EPよりも比較的取得条件が緩やかで、最低給与額を満たしていれば申請が可能です。ただし、ローカル従業員○人に対して1枠という形で業種ごとにS Passの採用枠が決められており、一定数のローカル従業員数が必要になるため、企業によっては採用枠がないことも少なくありません。
Dependant’ Pass(DP)帯同家族向けビザ
Dependant’s Pass(DP)は、シンガポールで働くEPまたはS Pass保持者が、法律上の配偶者や21歳未満の未婚の子どもを家族として帯同するための滞在用ビザです。DPは家族帯同ビザであるため、DPだけでは就労はできません。家族でのシンガポール移住を計画している場合は、DPを活用するとよいでしょう。
DPを取得する条件としては、就労ビザ保持者(EPもしくはS Pass)の月額固定給が6,000Sドル以上であることが挙げられます。
就労ビザ保持者自身の親も一緒に移住する場合は、月額12,000Sドル以上の給与であれば、長期滞在パス(LTVP)を申請できる可能性があります。
Training Employment Pass(TEP)
Training Employment Pass(TEP)は、シンガポールで専門的な実務トレーニングを受けることを目的とした、最長3か月の短期滞在研修生向けのビザです。
シンガポール政府が認定している海外の教育機関の学生インターンシップ受け入れ時や同一グループ企業内で研修の一環として海外からの研修生を当地で受け入れる際に利用されています。企業から研修生を派遣する場合は、研修生の月額固定給与は3,000Sドル以上である必要があります。あくまで、研修期間に限定されたパスであることを、理解しておく必要があります。
Work Holiday Pass(under Work Holiday Programme)
Work Holiday Pass(under Work Holiday Programme)は、ワーキングホリデー協定を結んだ特定の国の若者を対象とした、短期の就労体験と観光を組み合わせたプログラムです。
日本も対象国のひとつで、主に18歳から25歳までの若者が申請できます。国際的な文化交流を促進し、各国の若者にシンガポールでの生活や文化を体験してもらう機会を提供することが目的です。有効期間は最長6か月で、その間、短期的な就労が許可されます。
Personalised Employment Pass(PEP)
Personalised Employment Pass(PEP)は、月額固定給与が22,500Sドル以上の高所得の専門職人材を対象とした、シンガポール就労ビザです。
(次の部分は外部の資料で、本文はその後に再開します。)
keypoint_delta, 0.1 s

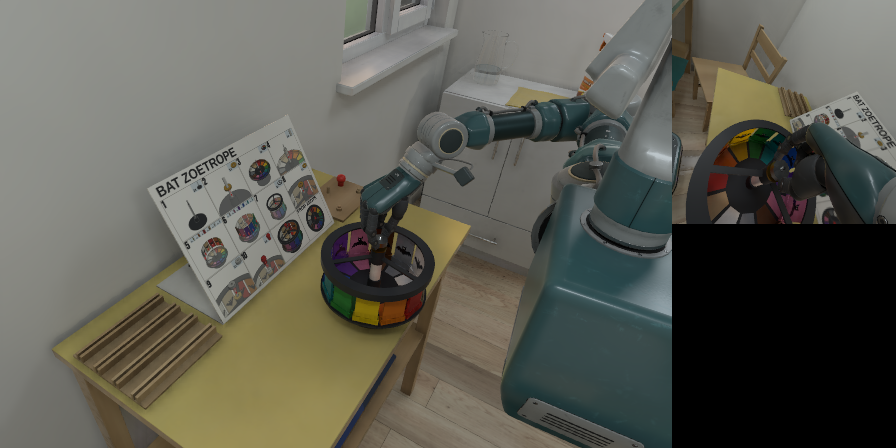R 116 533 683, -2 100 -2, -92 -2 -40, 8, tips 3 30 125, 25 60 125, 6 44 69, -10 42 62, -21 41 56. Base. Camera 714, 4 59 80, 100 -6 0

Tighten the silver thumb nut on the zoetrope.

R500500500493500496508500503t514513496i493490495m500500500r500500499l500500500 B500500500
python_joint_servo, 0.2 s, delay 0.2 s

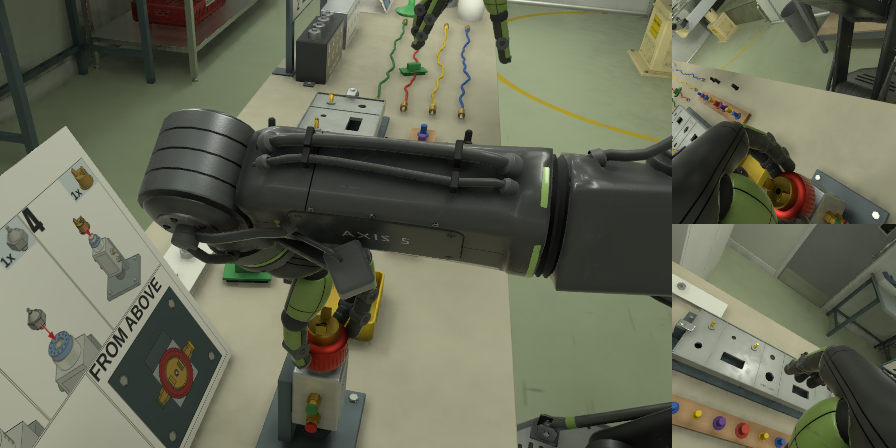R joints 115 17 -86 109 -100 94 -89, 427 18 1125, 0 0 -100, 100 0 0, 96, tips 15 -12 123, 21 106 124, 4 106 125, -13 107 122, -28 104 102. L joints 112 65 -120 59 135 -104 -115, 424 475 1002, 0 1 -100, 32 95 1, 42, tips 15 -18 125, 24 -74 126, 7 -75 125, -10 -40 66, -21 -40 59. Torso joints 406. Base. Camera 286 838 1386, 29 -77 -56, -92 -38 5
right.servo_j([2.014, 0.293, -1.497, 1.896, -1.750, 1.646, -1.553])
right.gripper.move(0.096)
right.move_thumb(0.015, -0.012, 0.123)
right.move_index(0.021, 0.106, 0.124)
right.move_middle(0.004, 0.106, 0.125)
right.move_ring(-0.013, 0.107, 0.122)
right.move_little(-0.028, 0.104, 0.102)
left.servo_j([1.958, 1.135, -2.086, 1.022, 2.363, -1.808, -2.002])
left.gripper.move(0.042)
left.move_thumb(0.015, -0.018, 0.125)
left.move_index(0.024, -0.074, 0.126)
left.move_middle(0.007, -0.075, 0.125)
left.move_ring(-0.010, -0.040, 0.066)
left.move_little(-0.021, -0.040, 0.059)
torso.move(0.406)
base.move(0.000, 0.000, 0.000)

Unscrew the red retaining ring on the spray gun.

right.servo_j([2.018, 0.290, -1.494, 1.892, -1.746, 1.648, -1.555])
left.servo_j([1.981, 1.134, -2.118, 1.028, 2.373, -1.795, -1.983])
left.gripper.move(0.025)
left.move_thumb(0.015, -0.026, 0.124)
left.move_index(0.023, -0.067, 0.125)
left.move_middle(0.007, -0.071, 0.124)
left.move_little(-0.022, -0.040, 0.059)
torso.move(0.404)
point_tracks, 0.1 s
一般的なEPとは異なり、個人にビザが紐づくため、特定の雇用主に縛られず、転職をする際にも新たにビザを申請する必要がない点が特徴です。
基本的に3年間有効で、更新はできません。また、ビザの有効期間中、6か月を超えて無職の状態でいることは許可されず、自身で事業を立ち上げることもできない点に注意が必要です。
Entre Pass
Entre Passは、シンガポールでベンチャービジネスを立ち上げることを目指す、外国人起業家のための就労ビザです。
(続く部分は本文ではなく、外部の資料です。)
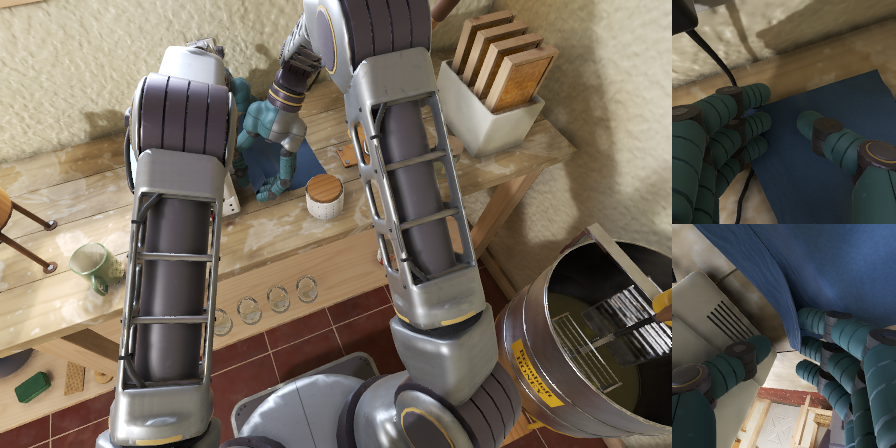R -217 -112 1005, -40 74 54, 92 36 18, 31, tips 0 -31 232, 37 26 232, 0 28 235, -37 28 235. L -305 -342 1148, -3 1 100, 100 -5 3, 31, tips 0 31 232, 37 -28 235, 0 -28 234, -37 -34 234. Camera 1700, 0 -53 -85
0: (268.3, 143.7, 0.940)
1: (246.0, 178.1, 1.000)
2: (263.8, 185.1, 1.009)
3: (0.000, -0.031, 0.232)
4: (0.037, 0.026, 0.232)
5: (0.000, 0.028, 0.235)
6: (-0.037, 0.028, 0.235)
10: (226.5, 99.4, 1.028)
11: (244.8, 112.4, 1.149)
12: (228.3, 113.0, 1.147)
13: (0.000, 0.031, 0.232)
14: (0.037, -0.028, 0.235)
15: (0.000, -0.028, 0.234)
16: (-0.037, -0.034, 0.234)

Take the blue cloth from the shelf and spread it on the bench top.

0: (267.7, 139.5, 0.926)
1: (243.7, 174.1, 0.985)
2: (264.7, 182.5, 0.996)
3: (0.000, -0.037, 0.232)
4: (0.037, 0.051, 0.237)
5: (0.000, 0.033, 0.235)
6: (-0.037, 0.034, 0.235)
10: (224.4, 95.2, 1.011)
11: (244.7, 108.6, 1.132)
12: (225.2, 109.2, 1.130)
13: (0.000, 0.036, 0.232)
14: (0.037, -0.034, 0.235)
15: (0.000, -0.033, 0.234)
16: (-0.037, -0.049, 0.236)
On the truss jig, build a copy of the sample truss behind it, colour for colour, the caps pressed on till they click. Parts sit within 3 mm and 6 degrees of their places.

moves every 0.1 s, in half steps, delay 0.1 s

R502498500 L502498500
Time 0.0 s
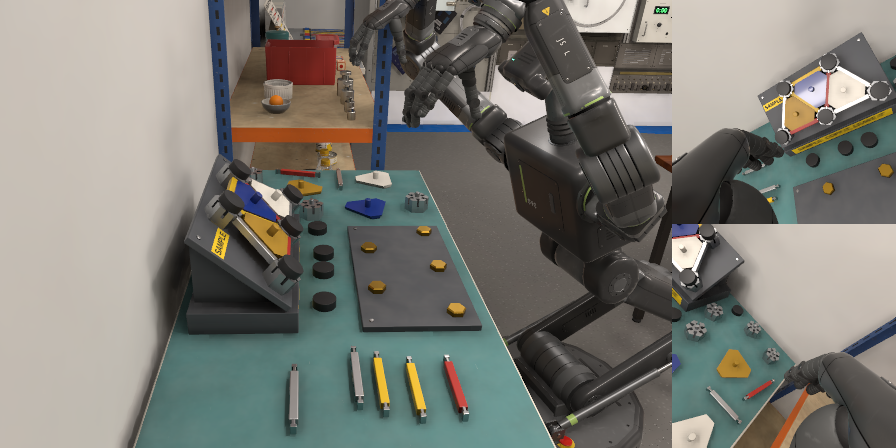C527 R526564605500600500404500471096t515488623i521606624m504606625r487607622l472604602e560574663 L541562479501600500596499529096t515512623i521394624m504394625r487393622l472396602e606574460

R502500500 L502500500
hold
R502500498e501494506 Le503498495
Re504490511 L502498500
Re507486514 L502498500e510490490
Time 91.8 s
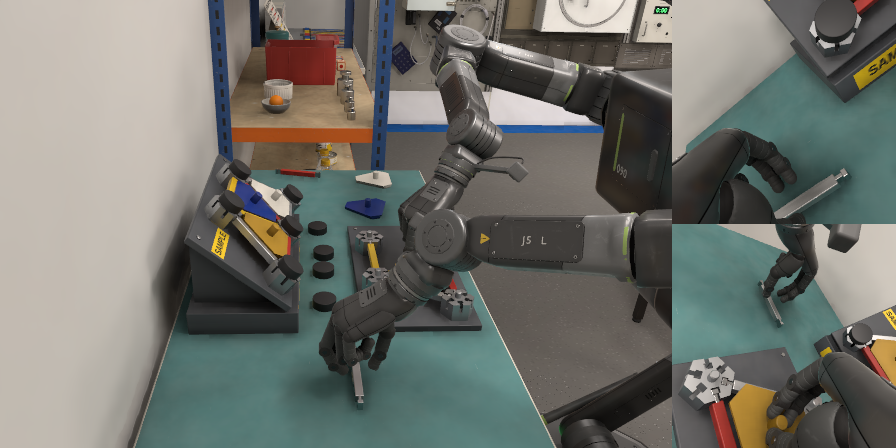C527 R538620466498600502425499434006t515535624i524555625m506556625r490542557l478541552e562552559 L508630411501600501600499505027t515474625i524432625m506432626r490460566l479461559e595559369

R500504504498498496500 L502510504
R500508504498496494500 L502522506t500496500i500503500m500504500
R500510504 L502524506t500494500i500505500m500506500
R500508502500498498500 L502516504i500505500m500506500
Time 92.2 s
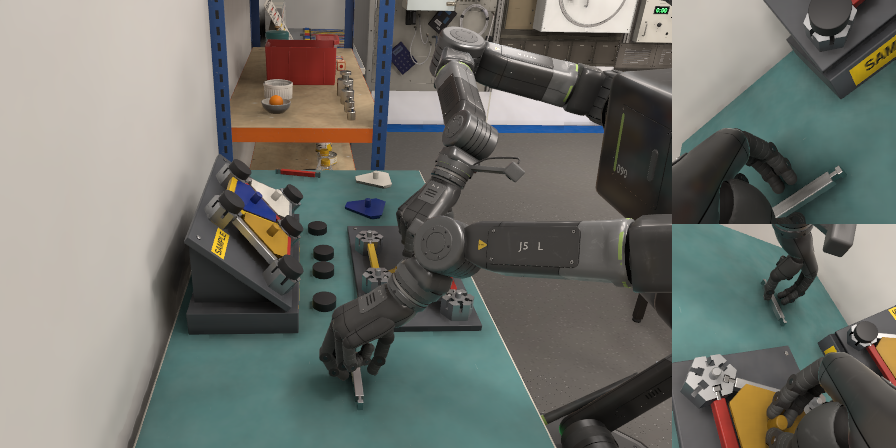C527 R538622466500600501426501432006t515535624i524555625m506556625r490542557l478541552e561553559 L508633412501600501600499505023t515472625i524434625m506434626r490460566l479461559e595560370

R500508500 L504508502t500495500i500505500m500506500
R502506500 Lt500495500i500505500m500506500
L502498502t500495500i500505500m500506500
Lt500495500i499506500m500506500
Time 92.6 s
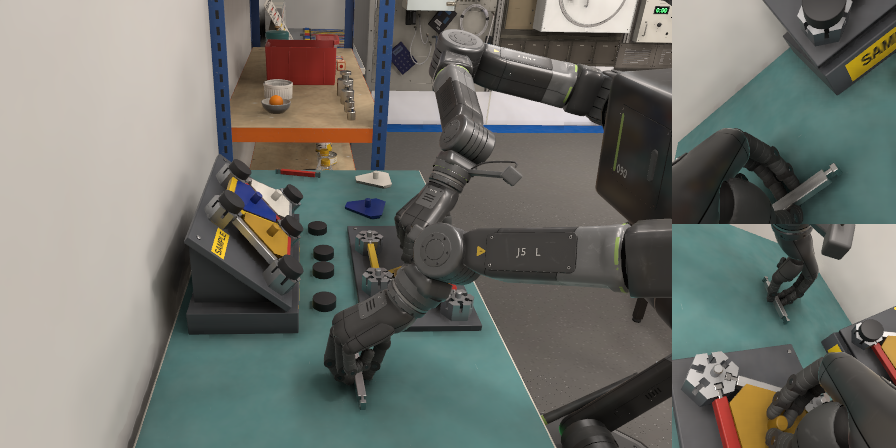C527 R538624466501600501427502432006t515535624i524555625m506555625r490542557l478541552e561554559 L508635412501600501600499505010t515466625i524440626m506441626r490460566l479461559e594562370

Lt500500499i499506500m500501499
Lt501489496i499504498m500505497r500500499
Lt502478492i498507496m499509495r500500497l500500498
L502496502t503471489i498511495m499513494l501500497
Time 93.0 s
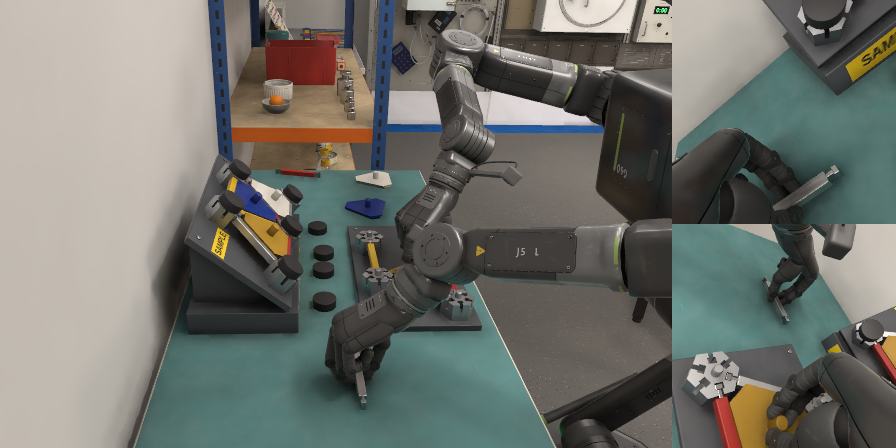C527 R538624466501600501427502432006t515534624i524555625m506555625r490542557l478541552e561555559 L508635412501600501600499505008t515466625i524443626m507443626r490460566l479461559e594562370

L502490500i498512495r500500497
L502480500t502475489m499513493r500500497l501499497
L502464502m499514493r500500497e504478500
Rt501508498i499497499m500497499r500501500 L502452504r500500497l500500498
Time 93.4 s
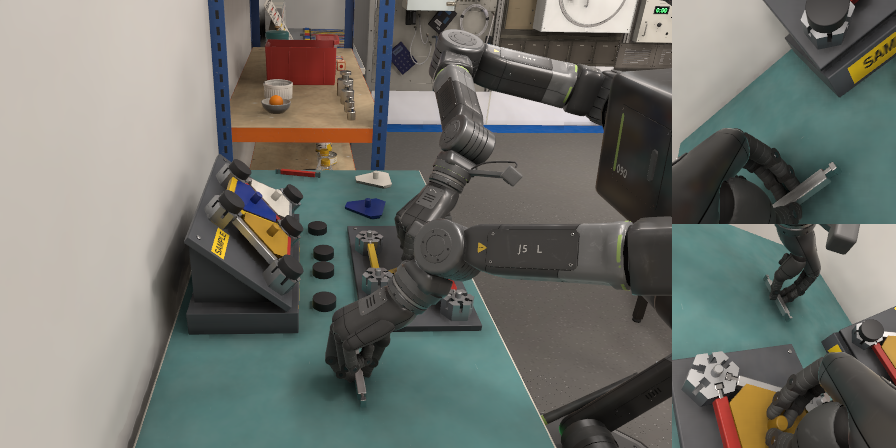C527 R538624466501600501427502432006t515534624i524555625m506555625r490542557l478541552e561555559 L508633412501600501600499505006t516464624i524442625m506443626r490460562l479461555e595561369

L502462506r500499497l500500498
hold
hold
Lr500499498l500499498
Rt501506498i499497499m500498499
Entre Passの取得条件は個人の給与額ではなく、これから立ち上げる事業の革新性や経済への貢献度が重視されます。
例えば、政府系ベンチャーキャピタルなどから一定額投資を受けていること、政府認定のインキュベーターなどから支援を受けていること、事業に関連する知的財産(特許など)を保有していることです。あるいは豊富な起業実績があることなどが挙げられ、具体的な事業性の証明が求められます。
Tech.Pass
Tech.Passは、IT業界で実績を持つリーダーや創業者、技術専門家を誘致するための就労ビザです。シンガポールの経済開発庁(EDB)が主導しており、2021年の1月に新たに導入されました。
Tech.Passの保持者は起業や複数企業での就労や役員就任、投資、大学での講義、コンサルティングなど、広範囲での活動が許可されます。
申請条件は、直近の月額固定給が22,500Sドル以上であること、かつ以下のいずれかに該当する組織で通算5年以上幹部リーダー職としての経験を有していることが求められます。
- 評価額が5億米ドル以上または3,000万米ドル以上の資金調達実績のあるテック企業
- 運用資産が5億米ドル以上のテック系ベンチャーキャピタル
Overseas Networks & Expertise Pass(通称ONE Pass)
Overseas Networks & Expertise Pass(通称ONE Pass)はビジネスや芸術、スポーツ、学術研究などの、あらゆる分野のトップタレントを対象とした就労ビザです。
世界の超一流と認められる人材を積極的に誘致するため、既存のビザの枠を大幅に超える優遇措置が設けられています。有効期間は5年間と長く、更新も可能です。
申請要件として、月額固定給30,000Sドル以上の給与を得ていること、または各分野で国際的に認められる卓越した実績を持つことが求められます。
日本人が主に取得するシンガポールの就労ビザ・EPとS Passの違い
シンガポールの就労ビザの種類がわかったところで、日本人が主に取得する就労ビザのEPとS Passについて、さらに深掘りしていきます。
EPは1社で採用できる人数に制限がない
EPは企業が雇用できる人数に上限が設定されていない点が、S Passとの違いです。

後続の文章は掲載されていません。